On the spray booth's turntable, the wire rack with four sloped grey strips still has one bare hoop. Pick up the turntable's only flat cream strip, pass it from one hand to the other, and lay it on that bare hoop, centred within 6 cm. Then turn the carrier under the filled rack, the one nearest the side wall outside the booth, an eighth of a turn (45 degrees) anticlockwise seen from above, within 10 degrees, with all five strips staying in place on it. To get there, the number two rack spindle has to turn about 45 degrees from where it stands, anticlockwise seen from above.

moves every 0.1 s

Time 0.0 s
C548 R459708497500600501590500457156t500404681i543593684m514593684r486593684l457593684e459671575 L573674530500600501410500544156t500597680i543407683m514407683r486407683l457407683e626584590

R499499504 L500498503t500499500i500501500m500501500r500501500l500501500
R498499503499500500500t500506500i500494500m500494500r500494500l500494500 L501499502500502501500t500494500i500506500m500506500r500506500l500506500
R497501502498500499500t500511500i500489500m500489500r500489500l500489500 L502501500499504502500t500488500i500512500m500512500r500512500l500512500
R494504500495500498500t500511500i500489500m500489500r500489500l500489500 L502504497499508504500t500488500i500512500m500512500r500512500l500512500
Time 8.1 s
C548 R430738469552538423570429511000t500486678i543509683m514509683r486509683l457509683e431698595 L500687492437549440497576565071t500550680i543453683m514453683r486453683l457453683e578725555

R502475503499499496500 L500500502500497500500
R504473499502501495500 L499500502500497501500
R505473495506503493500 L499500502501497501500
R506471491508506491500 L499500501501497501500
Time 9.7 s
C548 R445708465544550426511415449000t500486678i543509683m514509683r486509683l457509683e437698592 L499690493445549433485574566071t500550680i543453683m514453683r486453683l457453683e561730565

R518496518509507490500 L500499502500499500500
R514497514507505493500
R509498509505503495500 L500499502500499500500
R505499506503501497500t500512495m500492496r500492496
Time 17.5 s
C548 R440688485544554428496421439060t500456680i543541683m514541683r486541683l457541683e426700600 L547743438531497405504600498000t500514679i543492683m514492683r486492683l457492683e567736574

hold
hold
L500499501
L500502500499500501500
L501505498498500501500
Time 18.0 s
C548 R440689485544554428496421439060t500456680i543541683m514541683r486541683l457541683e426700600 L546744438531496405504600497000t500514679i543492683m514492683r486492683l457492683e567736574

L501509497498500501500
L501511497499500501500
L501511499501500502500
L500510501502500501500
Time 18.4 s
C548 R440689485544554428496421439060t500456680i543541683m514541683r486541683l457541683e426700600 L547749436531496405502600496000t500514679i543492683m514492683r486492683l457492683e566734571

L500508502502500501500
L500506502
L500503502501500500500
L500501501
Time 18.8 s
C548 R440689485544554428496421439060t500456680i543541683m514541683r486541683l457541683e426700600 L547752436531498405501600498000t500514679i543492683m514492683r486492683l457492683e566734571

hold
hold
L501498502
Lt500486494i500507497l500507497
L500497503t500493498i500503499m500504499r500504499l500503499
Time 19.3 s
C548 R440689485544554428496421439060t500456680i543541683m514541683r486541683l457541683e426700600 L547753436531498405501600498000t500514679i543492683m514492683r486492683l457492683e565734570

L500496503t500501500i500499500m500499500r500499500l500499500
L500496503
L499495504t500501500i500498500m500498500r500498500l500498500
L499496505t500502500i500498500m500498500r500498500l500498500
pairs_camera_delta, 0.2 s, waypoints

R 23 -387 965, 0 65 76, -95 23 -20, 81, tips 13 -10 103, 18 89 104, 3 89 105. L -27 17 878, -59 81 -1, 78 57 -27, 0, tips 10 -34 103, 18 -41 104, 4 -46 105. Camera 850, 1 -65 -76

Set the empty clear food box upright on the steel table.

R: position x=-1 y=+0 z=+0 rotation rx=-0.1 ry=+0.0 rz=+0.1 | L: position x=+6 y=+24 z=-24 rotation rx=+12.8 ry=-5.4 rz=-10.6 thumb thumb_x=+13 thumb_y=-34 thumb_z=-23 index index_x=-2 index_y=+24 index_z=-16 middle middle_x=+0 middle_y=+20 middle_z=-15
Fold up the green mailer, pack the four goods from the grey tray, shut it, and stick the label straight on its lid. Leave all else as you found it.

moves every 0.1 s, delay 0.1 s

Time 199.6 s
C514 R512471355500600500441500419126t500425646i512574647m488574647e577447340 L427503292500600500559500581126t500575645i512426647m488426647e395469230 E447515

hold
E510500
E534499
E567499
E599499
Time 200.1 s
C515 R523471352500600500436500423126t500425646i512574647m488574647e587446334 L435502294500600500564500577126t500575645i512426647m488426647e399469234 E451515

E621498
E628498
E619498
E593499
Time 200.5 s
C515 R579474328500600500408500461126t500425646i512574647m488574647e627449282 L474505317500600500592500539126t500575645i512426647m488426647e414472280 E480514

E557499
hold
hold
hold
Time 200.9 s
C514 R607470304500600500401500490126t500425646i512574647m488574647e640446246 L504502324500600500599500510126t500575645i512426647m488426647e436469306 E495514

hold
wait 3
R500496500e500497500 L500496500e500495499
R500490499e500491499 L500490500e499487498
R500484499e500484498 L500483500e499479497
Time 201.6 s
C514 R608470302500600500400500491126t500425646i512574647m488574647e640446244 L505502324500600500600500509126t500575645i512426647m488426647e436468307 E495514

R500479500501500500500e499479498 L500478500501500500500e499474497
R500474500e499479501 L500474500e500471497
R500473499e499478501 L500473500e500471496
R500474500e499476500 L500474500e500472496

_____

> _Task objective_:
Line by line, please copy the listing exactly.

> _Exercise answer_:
On the spray booth's turntable, the wire rack with four sloped grey strips still has one bare hoop. Pick up the turntable's only flat cream strip, pass it from one hand to the other, and lay it on that bare hoop, centred within 6 cm. Then turn the carrier under the filled rack, the one nearest the side wall outside the booth, an eighth of a turn (45 degrees) anticlockwise seen from above, within 10 degrees, with all five strips staying in place on it. To get there, the number two rack spindle has to turn about 45 degrees from where it stands, anticlockwise seen from above.

moves every 0.1 s

Time 0.0 s
C548 R459708497500600501590500457156t500404681i543593684m514593684r486593684l457593684e459671575 L573674530500600501410500544156t500597680i543407683m514407683r486407683l457407683e626584590

R499499504 L500498503t500499500i500501500m500501500r500501500l500501500
R498499503499500500500t500506500i500494500m500494500r500494500l500494500 L501499502500502501500t500494500i500506500m500506500r500506500l500506500
R497501502498500499500t500511500i500489500m500489500r500489500l500489500 L502501500499504502500t500488500i500512500m500512500r500512500l500512500
R494504500495500498500t500511500i500489500m500489500r500489500l500489500 L502504497499508504500t500488500i500512500m500512500r500512500l500512500
Time 8.1 s
C548 R430738469552538423570429511000t500486678i543509683m514509683r486509683l457509683e431698595 L500687492437549440497576565071t500550680i543453683m514453683r486453683l457453683e578725555

R502475503499499496500 L500500502500497500500
R504473499502501495500 L499500502500497501500
R505473495506503493500 L499500502501497501500
R506471491508506491500 L499500501501497501500
Time 9.7 s
C548 R445708465544550426511415449000t500486678i543509683m514509683r486509683l457509683e437698592 L499690493445549433485574566071t500550680i543453683m514453683r486453683l457453683e561730565

R518496518509507490500 L500499502500499500500
R514497514507505493500
R509498509505503495500 L500499502500499500500
R505499506503501497500t500512495m500492496r500492496
Time 17.5 s
C548 R440688485544554428496421439060t500456680i543541683m514541683r486541683l457541683e426700600 L547743438531497405504600498000t500514679i543492683m514492683r486492683l457492683e567736574

hold
hold
L500499501
L500502500499500501500
L501505498498500501500
Time 18.0 s
C548 R440689485544554428496421439060t500456680i543541683m514541683r486541683l457541683e426700600 L546744438531496405504600497000t500514679i543492683m514492683r486492683l457492683e567736574

L501509497498500501500
L501511497499500501500
L501511499501500502500
L500510501502500501500
Time 18.4 s
C548 R440689485544554428496421439060t500456680i543541683m514541683r486541683l457541683e426700600 L547749436531496405502600496000t500514679i543492683m514492683r486492683l457492683e566734571

L500508502502500501500
L500506502
L500503502501500500500
L500501501
Time 18.8 s
C548 R440689485544554428496421439060t500456680i543541683m514541683r486541683l457541683e426700600 L547752436531498405501600498000t500514679i543492683m514492683r486492683l457492683e566734571

hold
hold
L501498502
Lt500486494i500507497l500507497
L500497503t500493498i500503499m500504499r500504499l500503499
Time 19.3 s
C548 R440689485544554428496421439060t500456680i543541683m514541683r486541683l457541683e426700600 L547753436531498405501600498000t500514679i543492683m514492683r486492683l457492683e565734570

L500496503t500501500i500499500m500499500r500499500l500499500
L500496503
L499495504t500501500i500498500m500498500r500498500l500498500
L499496505t500502500i500498500m500498500r500498500l500498500
pairs_camera_delta, 0.2 s, waypoints

R 23 -387 965, 0 65 76, -95 23 -20, 81, tips 13 -10 103, 18 89 104, 3 89 105. L -27 17 878, -59 81 -1, 78 57 -27, 0, tips 10 -34 103, 18 -41 104, 4 -46 105. Camera 850, 1 -65 -76

Set the empty clear food box upright on the steel table.

R: position x=-1 y=+0 z=+0 rotation rx=-0.1 ry=+0.0 rz=+0.1 | L: position x=+6 y=+24 z=-24 rotation rx=+12.8 ry=-5.4 rz=-10.6 thumb thumb_x=+13 thumb_y=-34 thumb_z=-23 index index_x=-2 index_y=+24 index_z=-16 middle middle_x=+0 middle_y=+20 middle_z=-15
Fold up the green mailer, pack the four goods from the grey tray, shut it, and stick the label straight on its lid. Leave all else as you found it.

moves every 0.1 s, delay 0.1 s

Time 199.6 s
C514 R512471355500600500441500419126t500425646i512574647m488574647e577447340 L427503292500600500559500581126t500575645i512426647m488426647e395469230 E447515

hold
E510500
E534499
E567499
E599499
Time 200.1 s
C515 R523471352500600500436500423126t500425646i512574647m488574647e587446334 L435502294500600500564500577126t500575645i512426647m488426647e399469234 E451515

E621498
E628498
E619498
E593499
Time 200.5 s
C515 R579474328500600500408500461126t500425646i512574647m488574647e627449282 L474505317500600500592500539126t500575645i512426647m488426647e414472280 E480514

E557499
hold
hold
hold
Time 200.9 s
C514 R607470304500600500401500490126t500425646i512574647m488574647e640446246 L504502324500600500599500510126t500575645i512426647m488426647e436469306 E495514

hold
wait 3
R500496500e500497500 L500496500e500495499
R500490499e500491499 L500490500e499487498
R500484499e500484498 L500483500e499479497
Time 201.6 s
C514 R608470302500600500400500491126t500425646i512574647m488574647e640446244 L505502324500600500600500509126t500575645i512426647m488426647e436468307 E495514

R500479500501500500500e499479498 L500478500501500500500e499474497
R500474500e499479501 L500474500e500471497
R500473499e499478501 L500473500e500471496
R500474500e499476500 L500474500e500472496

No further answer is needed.